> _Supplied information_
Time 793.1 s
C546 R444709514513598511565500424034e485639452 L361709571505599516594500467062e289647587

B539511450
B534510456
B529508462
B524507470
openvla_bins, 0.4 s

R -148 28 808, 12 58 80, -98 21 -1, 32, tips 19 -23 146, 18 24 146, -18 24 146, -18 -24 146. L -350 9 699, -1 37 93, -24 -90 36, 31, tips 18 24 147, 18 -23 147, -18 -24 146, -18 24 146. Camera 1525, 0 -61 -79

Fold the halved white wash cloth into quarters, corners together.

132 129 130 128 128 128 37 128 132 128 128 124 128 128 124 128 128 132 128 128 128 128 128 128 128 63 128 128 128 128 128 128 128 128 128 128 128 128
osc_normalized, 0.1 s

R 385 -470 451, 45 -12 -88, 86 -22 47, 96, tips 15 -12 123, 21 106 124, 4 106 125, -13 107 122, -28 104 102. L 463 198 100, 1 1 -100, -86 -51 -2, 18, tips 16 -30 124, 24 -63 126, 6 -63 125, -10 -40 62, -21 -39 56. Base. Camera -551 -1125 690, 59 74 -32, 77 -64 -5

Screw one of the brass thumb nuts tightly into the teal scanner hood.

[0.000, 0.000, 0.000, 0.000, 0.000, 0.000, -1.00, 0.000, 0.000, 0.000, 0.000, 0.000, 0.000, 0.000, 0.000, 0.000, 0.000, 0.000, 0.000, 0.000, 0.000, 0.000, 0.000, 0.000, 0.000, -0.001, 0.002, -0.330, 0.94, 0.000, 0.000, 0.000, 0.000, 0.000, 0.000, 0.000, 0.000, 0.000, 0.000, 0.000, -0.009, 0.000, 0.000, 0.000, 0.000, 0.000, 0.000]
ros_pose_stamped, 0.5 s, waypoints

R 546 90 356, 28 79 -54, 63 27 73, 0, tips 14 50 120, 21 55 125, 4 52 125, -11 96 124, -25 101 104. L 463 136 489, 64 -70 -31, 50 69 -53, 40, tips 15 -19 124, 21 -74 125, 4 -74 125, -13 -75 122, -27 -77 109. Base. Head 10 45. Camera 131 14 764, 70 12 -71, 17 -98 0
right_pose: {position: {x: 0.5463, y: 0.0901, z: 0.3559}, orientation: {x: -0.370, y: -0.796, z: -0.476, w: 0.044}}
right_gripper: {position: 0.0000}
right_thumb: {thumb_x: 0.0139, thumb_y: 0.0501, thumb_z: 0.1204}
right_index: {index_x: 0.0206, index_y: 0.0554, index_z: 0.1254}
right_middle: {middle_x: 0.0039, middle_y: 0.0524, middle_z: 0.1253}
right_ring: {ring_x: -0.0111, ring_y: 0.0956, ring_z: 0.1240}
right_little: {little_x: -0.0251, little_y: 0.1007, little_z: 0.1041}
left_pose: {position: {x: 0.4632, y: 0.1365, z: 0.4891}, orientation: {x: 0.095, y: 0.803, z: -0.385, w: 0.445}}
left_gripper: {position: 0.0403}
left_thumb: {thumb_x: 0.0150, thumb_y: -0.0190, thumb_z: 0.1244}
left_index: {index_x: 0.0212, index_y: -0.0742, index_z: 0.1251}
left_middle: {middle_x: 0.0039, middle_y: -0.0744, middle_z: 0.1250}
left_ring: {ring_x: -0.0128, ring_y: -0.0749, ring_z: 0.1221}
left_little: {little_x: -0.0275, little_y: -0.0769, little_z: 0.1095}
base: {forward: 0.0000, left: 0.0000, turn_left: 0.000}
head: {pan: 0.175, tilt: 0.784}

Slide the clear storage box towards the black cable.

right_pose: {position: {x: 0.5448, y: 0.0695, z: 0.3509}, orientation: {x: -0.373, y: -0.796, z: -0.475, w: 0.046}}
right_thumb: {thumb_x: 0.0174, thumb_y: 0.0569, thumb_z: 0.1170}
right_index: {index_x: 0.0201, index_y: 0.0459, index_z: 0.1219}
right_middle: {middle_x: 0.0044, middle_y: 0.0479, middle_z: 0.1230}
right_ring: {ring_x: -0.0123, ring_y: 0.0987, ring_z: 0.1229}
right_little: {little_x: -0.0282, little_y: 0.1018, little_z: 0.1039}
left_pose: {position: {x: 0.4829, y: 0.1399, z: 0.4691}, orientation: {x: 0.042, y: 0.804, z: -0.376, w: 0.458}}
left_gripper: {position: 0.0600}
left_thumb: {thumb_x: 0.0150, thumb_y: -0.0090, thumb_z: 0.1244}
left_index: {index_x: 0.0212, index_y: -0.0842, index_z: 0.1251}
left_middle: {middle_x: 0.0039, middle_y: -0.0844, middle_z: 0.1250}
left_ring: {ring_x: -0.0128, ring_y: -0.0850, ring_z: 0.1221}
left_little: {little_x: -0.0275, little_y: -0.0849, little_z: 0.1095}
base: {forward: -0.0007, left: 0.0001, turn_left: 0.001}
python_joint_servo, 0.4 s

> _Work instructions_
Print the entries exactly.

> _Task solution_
Time 793.1 s
C546 R444709514513598511565500424034e485639452 L361709571505599516594500467062e289647587

B539511450
B534510456
B529508462
B524507470
openvla_bins, 0.4 s

R -148 28 808, 12 58 80, -98 21 -1, 32, tips 19 -23 146, 18 24 146, -18 24 146, -18 -24 146. L -350 9 699, -1 37 93, -24 -90 36, 31, tips 18 24 147, 18 -23 147, -18 -24 146, -18 24 146. Camera 1525, 0 -61 -79

Fold the halved white wash cloth into quarters, corners together.

132 129 130 128 128 128 37 128 132 128 128 124 128 128 124 128 128 132 128 128 128 128 128 128 128 63 128 128 128 128 128 128 128 128 128 128 128 128
osc_normalized, 0.1 s

R 385 -470 451, 45 -12 -88, 86 -22 47, 96, tips 15 -12 123, 21 106 124, 4 106 125, -13 107 122, -28 104 102. L 463 198 100, 1 1 -100, -86 -51 -2, 18, tips 16 -30 124, 24 -63 126, 6 -63 125, -10 -40 62, -21 -39 56. Base. Camera -551 -1125 690, 59 74 -32, 77 -64 -5

Screw one of the brass thumb nuts tightly into the teal scanner hood.

[0.000, 0.000, 0.000, 0.000, 0.000, 0.000, -1.00, 0.000, 0.000, 0.000, 0.000, 0.000, 0.000, 0.000, 0.000, 0.000, 0.000, 0.000, 0.000, 0.000, 0.000, 0.000, 0.000, 0.000, 0.000, -0.001, 0.002, -0.330, 0.94, 0.000, 0.000, 0.000, 0.000, 0.000, 0.000, 0.000, 0.000, 0.000, 0.000, 0.000, -0.009, 0.000, 0.000, 0.000, 0.000, 0.000, 0.000]
ros_pose_stamped, 0.5 s, waypoints

R 546 90 356, 28 79 -54, 63 27 73, 0, tips 14 50 120, 21 55 125, 4 52 125, -11 96 124, -25 101 104. L 463 136 489, 64 -70 -31, 50 69 -53, 40, tips 15 -19 124, 21 -74 125, 4 -74 125, -13 -75 122, -27 -77 109. Base. Head 10 45. Camera 131 14 764, 70 12 -71, 17 -98 0
right_pose: {position: {x: 0.5463, y: 0.0901, z: 0.3559}, orientation: {x: -0.370, y: -0.796, z: -0.476, w: 0.044}}
right_gripper: {position: 0.0000}
right_thumb: {thumb_x: 0.0139, thumb_y: 0.0501, thumb_z: 0.1204}
right_index: {index_x: 0.0206, index_y: 0.0554, index_z: 0.1254}
right_middle: {middle_x: 0.0039, middle_y: 0.0524, middle_z: 0.1253}
right_ring: {ring_x: -0.0111, ring_y: 0.0956, ring_z: 0.1240}
right_little: {little_x: -0.0251, little_y: 0.1007, little_z: 0.1041}
left_pose: {position: {x: 0.4632, y: 0.1365, z: 0.4891}, orientation: {x: 0.095, y: 0.803, z: -0.385, w: 0.445}}
left_gripper: {position: 0.0403}
left_thumb: {thumb_x: 0.0150, thumb_y: -0.0190, thumb_z: 0.1244}
left_index: {index_x: 0.0212, index_y: -0.0742, index_z: 0.1251}
left_middle: {middle_x: 0.0039, middle_y: -0.0744, middle_z: 0.1250}
left_ring: {ring_x: -0.0128, ring_y: -0.0749, ring_z: 0.1221}
left_little: {little_x: -0.0275, little_y: -0.0769, little_z: 0.1095}
base: {forward: 0.0000, left: 0.0000, turn_left: 0.000}
head: {pan: 0.175, tilt: 0.784}

Slide the clear storage box towards the black cable.

right_pose: {position: {x: 0.5448, y: 0.0695, z: 0.3509}, orientation: {x: -0.373, y: -0.796, z: -0.475, w: 0.046}}
right_thumb: {thumb_x: 0.0174, thumb_y: 0.0569, thumb_z: 0.1170}
right_index: {index_x: 0.0201, index_y: 0.0459, index_z: 0.1219}
right_middle: {middle_x: 0.0044, middle_y: 0.0479, middle_z: 0.1230}
right_ring: {ring_x: -0.0123, ring_y: 0.0987, ring_z: 0.1229}
right_little: {little_x: -0.0282, little_y: 0.1018, little_z: 0.1039}
left_pose: {position: {x: 0.4829, y: 0.1399, z: 0.4691}, orientation: {x: 0.042, y: 0.804, z: -0.376, w: 0.458}}
left_gripper: {position: 0.0600}
left_thumb: {thumb_x: 0.0150, thumb_y: -0.0090, thumb_z: 0.1244}
left_index: {index_x: 0.0212, index_y: -0.0842, index_z: 0.1251}
left_middle: {middle_x: 0.0039, middle_y: -0.0844, middle_z: 0.1250}
left_ring: {ring_x: -0.0128, ring_y: -0.0850, ring_z: 0.1221}
left_little: {little_x: -0.0275, little_y: -0.0849, little_z: 0.1095}
base: {forward: -0.0007, left: 0.0001, turn_left: 0.001}
python_joint_servo, 0.4 s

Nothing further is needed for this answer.